There is some evidence that it could be possible to selectively erase memories using a combination of drugs and other therapies, but would this ever be used as part of a bizarre criminal punishment? Well, this kind of “fit the crime” penalty is not totally unheard of – judges in America have been to known to force slum landlords to live in their own rental properties, for example. But, as presented here, it seems a bit elaborate and expensive to work at any kind of scale.

Plausibility rating: 1 out of 5

Episode 3: The Waldo Moment

Premise: A cartoon bear stands as an MP.

This just couldn’t happen, without major and deeply unlikely changes to UK election law. Possibly the closest literal parallel in the UK was when Hartlepool FC’s mascot H'Angus the Monkey stood for, and was elected, mayor – although the bloke inside, Stuart Drummond, ran under his own name and immediately disassociated himself from the H’Angus brand to become a serious and fairly popular mayor.

There are no other parallels with grotesque politicians who may as well be cartoon characters getting close to high political office. None.

Plausibility rating: 0 out of 5

Christmas special (2015)

Episode: White Christmas

Premise 1: Everyone has a device implanted in their eyes that gives them constant internet access. One application of this is to secretly get live dating/pick-up artistry advice.
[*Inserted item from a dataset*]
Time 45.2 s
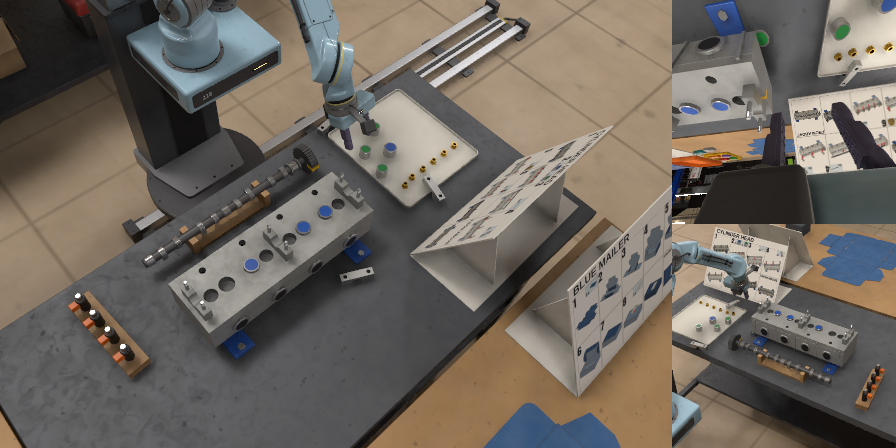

As with “The Entire History of You”, there’s nothing particularly unfeasible about the underlying technology here. There’s already an app called Relationup that offers live chat with “relationship advisers” who can help you get through a date; another called Jyst claims to have solved the problem by allowing users to get romantic advice from a community of anonymous users. Or you could, you know, just smile and ask them about themselves.

Plausibility rating: 4 out of 5

Premise 2: Human personalities can be copied into electronic devices. These copies then have their spirits crushed and are forced to become the ultimate personalised version of Siri, running your life to your exact tastes.

The Blue Brain Project research group last year announced they’d modelled a small bit of rat brain as a stepping stone to a full simulation of the human brain, so, we’re getting there.

But even if it is theoretically possible, using an entire human personality to make sure your toast is always the right shade of brown seems like overkill. What about the risk of leaving your life in the hands of a severely traumatised version of yourself? What if that bathwater at “just the right” temperature turns out to be scalding hot because the digital you didn’t crack in quite the right way?

Plausibility rating: 1 out of 5

Premise 3: There’s a real-life equivalent of a social media block: once blocked, you can’t see or hear the person who has blocked you. This can also be used as a criminal punishment and people classed as sex offenders are automatically blocked by everyone.

Again, the technology involved is not outrageous. But even if you have not worried about the direct effect of such a powerful form of social isolation on the mental health of criminals, letting them wander around freely in this state is likely to have fairly unfortunate consequences, sooner or later. It’s almost as if it’s just a powerful image to end a TV drama on, rather than a feasible policy suggestion.

Plausibility rating: 2 out of 5

Series 3 of Black Mirror is out on Friday 21 October on Netflix.